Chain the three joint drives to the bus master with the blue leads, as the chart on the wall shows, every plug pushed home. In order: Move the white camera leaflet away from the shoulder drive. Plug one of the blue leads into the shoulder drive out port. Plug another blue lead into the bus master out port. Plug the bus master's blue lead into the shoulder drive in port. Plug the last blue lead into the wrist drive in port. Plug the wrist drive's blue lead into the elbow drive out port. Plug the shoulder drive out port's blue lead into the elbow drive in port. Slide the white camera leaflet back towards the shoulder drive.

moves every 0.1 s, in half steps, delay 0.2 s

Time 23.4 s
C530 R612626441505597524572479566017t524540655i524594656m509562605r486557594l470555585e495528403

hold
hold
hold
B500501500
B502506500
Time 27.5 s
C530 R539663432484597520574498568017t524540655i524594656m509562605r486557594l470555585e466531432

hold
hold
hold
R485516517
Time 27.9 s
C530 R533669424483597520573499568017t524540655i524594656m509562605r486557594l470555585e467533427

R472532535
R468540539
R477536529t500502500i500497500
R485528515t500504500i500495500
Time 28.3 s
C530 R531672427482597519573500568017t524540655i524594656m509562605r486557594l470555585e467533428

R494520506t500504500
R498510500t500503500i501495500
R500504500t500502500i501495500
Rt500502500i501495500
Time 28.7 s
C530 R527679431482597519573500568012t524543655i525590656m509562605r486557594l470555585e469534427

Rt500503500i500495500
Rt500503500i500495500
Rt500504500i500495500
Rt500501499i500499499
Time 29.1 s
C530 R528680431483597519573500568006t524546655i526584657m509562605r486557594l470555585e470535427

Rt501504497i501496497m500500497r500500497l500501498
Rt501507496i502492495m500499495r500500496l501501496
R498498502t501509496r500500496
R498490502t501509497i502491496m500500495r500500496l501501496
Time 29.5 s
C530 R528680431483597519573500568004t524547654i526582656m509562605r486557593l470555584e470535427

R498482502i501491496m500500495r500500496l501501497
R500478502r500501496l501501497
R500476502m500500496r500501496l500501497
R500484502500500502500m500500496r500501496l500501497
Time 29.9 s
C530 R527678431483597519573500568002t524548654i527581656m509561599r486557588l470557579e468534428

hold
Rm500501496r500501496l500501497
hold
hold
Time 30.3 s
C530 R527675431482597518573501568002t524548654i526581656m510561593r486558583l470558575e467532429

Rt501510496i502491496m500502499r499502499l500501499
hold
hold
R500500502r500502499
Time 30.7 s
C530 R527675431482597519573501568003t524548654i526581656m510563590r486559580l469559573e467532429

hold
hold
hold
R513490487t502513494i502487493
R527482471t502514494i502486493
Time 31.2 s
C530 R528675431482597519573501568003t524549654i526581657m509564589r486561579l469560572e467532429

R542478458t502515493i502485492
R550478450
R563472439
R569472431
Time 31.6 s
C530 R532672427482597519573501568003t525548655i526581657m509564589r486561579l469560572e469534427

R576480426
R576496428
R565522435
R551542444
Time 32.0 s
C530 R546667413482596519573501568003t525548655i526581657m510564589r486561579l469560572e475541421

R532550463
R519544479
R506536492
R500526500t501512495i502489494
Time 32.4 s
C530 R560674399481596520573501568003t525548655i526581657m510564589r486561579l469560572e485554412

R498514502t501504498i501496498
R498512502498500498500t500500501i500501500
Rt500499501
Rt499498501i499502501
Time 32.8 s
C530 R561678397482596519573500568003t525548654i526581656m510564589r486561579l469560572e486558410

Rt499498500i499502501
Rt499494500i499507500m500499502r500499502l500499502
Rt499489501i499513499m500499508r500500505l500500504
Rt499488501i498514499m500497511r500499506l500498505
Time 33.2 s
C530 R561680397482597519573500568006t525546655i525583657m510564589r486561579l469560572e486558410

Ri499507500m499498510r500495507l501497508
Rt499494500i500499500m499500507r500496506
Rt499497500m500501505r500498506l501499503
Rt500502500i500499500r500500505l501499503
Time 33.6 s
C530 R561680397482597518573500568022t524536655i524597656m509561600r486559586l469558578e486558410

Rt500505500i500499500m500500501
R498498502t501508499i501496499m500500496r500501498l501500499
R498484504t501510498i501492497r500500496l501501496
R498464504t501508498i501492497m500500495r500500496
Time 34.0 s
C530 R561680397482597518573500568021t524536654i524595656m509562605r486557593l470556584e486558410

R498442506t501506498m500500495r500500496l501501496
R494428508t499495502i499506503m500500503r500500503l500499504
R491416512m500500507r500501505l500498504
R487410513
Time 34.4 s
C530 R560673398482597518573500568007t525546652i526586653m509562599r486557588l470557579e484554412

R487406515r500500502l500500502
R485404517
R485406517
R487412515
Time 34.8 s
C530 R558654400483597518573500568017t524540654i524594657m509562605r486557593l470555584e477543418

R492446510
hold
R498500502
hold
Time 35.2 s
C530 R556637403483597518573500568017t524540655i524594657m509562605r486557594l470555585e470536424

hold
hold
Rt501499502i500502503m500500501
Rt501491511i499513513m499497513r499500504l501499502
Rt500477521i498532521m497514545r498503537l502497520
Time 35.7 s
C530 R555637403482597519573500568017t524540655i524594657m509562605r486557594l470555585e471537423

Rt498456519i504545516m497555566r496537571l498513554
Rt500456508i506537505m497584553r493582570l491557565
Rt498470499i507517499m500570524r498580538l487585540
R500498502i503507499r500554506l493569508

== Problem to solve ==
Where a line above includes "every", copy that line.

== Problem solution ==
Chain the three joint drives to the bus master with the blue leads, as the chart on the wall shows, every plug pushed home. In order: Move the white camera leaflet away from the shoulder drive. Plug one of the blue leads into the shoulder drive out port. Plug another blue lead into the bus master out port. Plug the bus master's blue lead into the shoulder drive in port. Plug the last blue lead into the wrist drive in port. Plug the wrist drive's blue lead into the elbow drive out port. Plug the shoulder drive out port's blue lead into the elbow drive in port. Slide the white camera leaflet back towards the shoulder drive.
moves every 0.1 s, in half steps, delay 0.2 s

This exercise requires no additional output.